To measure the width of the process, use the magnifying glass tool to choose an area of the section where the processes are gesting, such as the outer nuclear layer. Then choose an optical field where such processes are visible and continuous. Click the analyze tool in the main menu and then click set scale on the submenu, to set the scale bar according to the microscopic setting.
Select the line function in the main menu and draw a line across the process. Click analyze in the main menu, and then click measure in the submenu, to perform the measurement. To analyze the continuity of the process, return to the main menu and use the polygon function to select the inner plexiform layer as the region of interest.
Measure the area by clicking analyze and then measure. Click process, filter and then variants, to enhance the edges in the image by replacing each pixel with its neighborhood variant. Then automatically adjust the contrast and brightness by clicking image, adjust, brightness and contrast, and then auto in the submenu.
Then count the lines. In these images, IGG immunoreactivity is seen in red. In control groups, IGG is restricted within the blood vessels.
In the histamine group, IGG is detected out of the blood vessels, where it forms leakage clouds indicated by dotted circles. In the LXA4 treated groups, IGG is again restricted within the blood vessels. Further addition of LXA4 rescues the vessels'function induced by histamine.
This histogram shows the percentage of leaky blood vessels across the tested groups. In these images immunostaining for GFAP, which stains Muller cells, is presented. Positive staining is obtained in the processes of Muller cells, across the retina, and around the blood vessels.

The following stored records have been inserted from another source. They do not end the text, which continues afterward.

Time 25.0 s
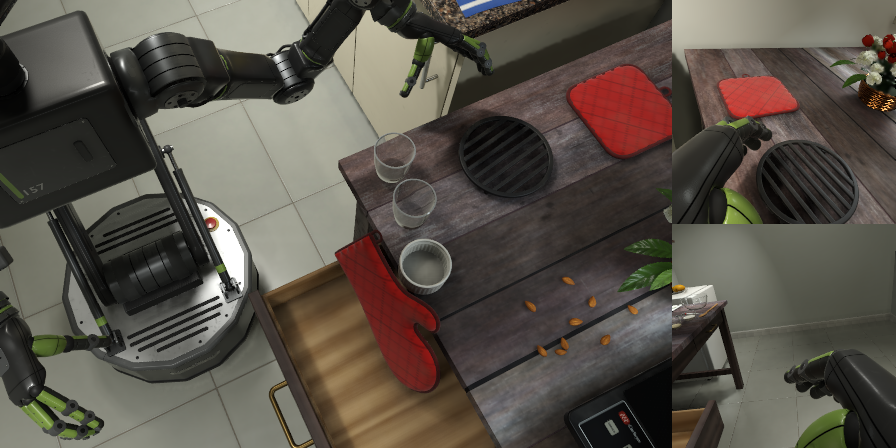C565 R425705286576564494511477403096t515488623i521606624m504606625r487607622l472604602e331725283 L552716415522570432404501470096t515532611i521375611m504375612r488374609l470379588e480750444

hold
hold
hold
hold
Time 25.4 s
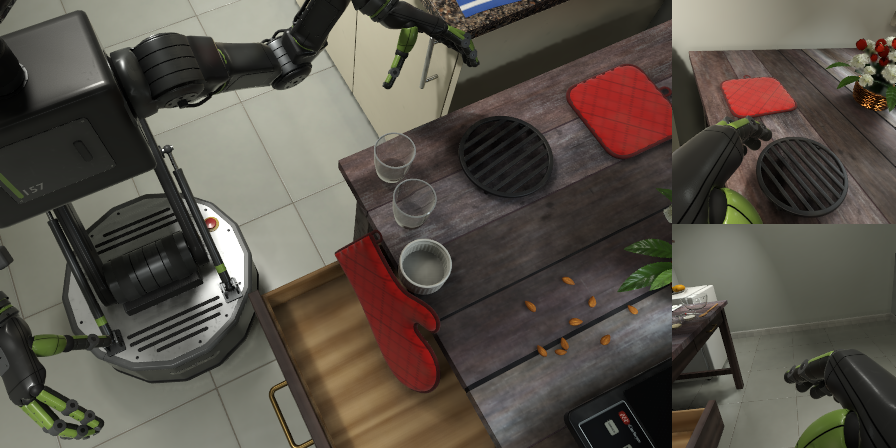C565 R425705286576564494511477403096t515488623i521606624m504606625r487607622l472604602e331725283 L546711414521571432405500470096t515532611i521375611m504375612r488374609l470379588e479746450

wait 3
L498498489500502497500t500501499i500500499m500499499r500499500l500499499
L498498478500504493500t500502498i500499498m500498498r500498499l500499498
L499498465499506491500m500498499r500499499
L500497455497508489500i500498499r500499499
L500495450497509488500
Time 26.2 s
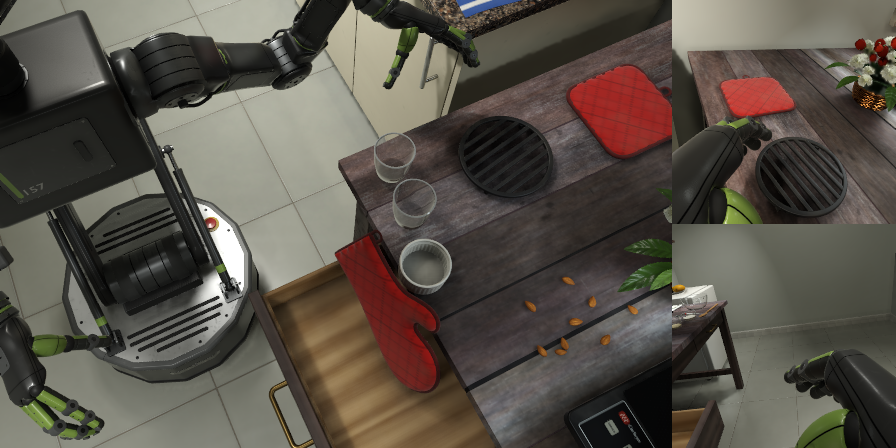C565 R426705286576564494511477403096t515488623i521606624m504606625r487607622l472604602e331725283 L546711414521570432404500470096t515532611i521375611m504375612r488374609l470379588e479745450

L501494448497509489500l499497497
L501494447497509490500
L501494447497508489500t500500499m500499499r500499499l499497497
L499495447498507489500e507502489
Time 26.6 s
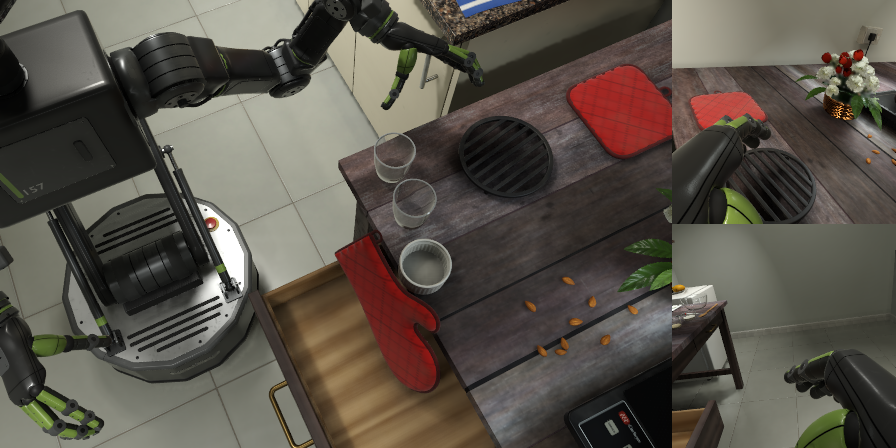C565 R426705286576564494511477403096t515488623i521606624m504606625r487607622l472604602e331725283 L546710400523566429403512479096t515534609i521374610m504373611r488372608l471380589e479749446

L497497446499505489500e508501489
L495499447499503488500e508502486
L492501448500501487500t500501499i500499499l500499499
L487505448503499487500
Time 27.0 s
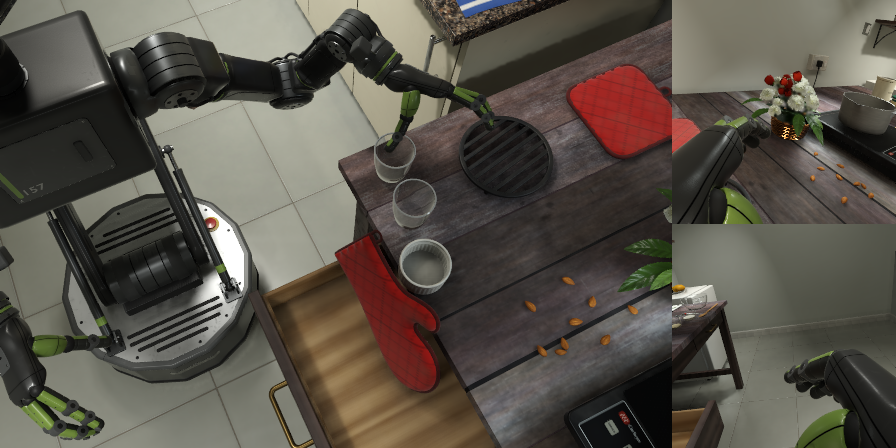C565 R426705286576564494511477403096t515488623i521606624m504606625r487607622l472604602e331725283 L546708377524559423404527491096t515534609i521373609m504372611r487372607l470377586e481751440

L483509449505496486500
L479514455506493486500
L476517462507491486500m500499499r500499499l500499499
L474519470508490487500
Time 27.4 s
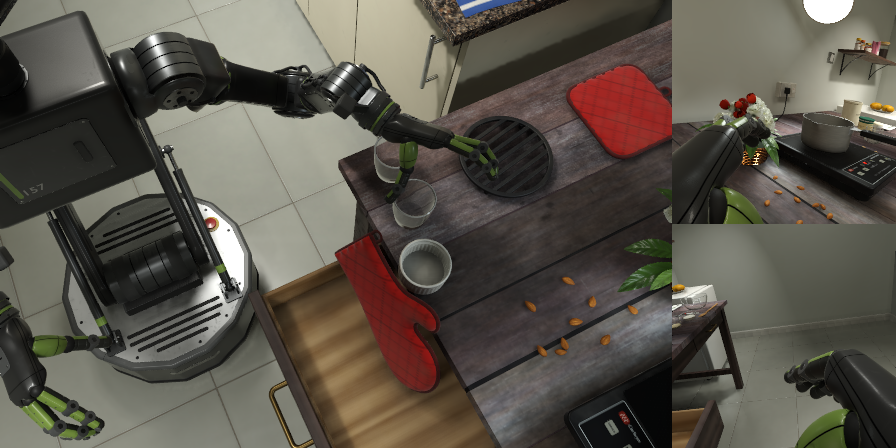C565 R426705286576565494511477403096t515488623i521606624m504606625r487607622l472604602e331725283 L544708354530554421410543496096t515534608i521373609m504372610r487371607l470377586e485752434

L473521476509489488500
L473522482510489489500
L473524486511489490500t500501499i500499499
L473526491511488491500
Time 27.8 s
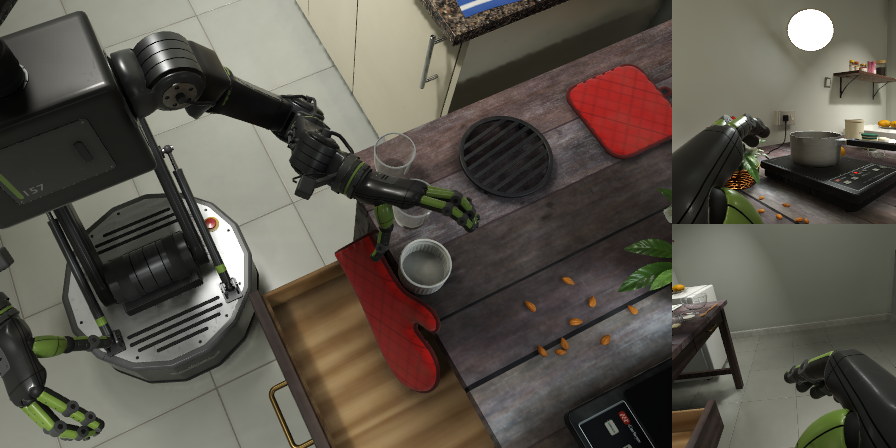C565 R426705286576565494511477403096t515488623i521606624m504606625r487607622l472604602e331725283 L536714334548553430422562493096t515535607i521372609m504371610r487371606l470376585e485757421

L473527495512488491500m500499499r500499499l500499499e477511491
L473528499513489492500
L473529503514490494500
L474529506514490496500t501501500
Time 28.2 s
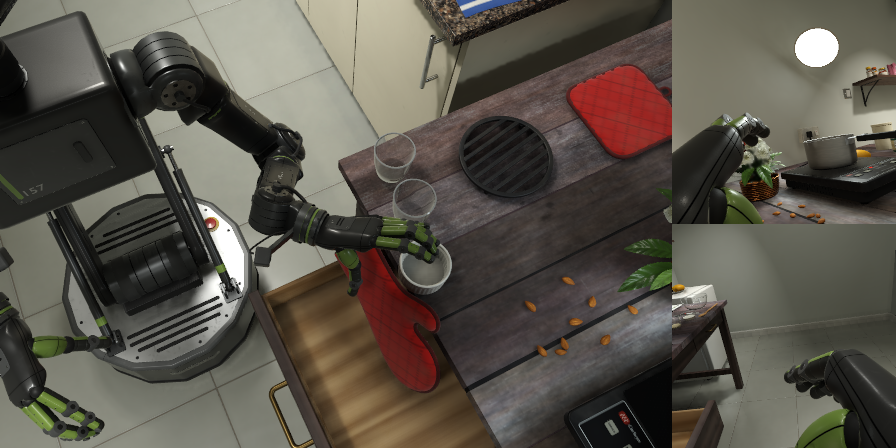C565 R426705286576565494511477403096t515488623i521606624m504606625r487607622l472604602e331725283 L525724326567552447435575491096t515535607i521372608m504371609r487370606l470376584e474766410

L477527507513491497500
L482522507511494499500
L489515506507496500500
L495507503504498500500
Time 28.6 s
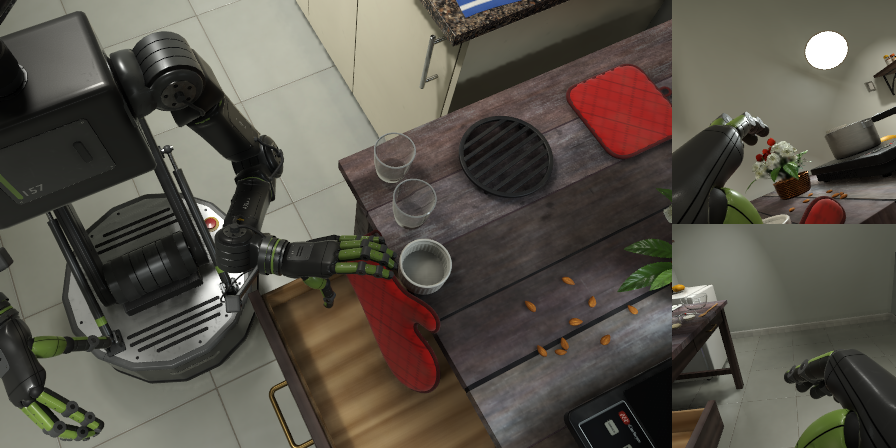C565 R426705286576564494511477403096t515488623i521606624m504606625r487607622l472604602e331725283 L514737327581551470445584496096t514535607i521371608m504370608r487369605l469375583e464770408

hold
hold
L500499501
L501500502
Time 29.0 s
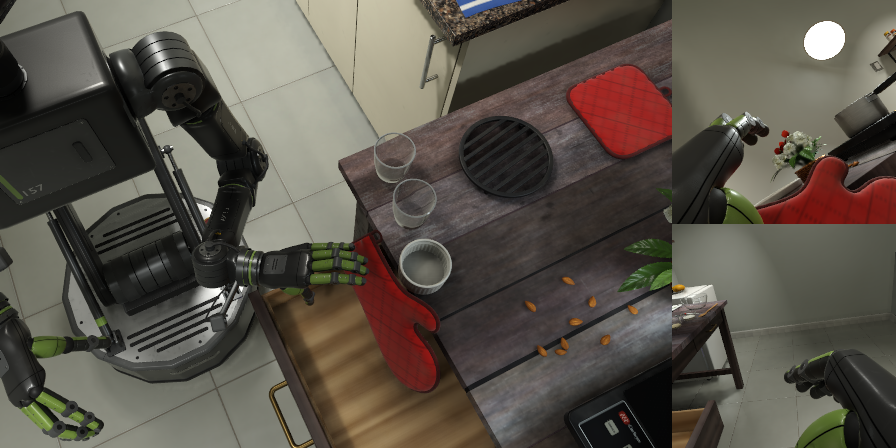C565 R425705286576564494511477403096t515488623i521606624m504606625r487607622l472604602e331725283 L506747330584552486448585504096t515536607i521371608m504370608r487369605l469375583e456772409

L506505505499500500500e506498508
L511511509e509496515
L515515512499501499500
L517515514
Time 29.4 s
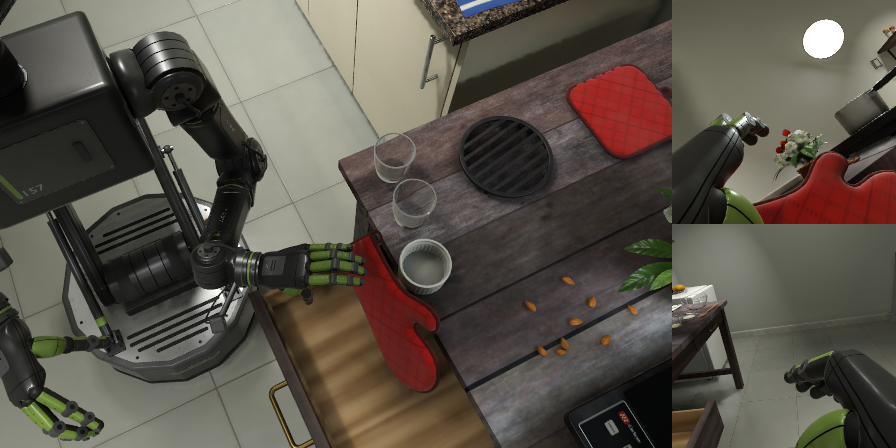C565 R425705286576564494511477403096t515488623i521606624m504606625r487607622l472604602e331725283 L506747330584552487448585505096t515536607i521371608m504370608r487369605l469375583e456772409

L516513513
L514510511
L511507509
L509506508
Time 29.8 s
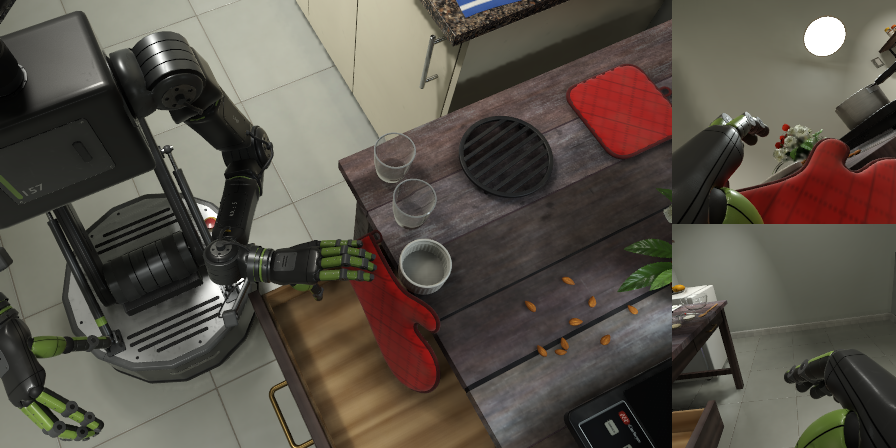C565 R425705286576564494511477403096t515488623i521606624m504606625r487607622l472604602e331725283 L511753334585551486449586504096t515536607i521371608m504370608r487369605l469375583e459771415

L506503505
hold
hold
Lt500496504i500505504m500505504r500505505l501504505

The width of the Muller cell processes, from all groups are presented. Treatment with histamine, or LXA4 alone, reduced process width. But when both reagents were applied together, process width was rescued.
In these images, immunostaining for MAP2 is presented. Positive staining from the processes and cell bodies of ganglion cells is observed. The density of continuous MAP2 positive ganglion cell processes from all groups are presented.
Treatment with histamine decreases the continuity of dendritic processes, while LXA4 has no significant effects. Once mastered, this experiment can be done in three to five days, if performed properly, with five minutes per retina for dissection, six minutes for treatment, followed by sectioning, immunostaining, and analysis. While attempting this procedure, it is important to use fresh tissue and proper controls.
Following this procedure, other methods such as live imaging, can be added, to track real-time changes in levels of calcium and mitochondrial properties. After watching this video, you should have a good understanding of how to use this ex vivo acute retinal culture model, to create a BRB dysfunction, to assess the damage, and to screen for potential drugs. Thank you very much for watching and all the best with your experiments.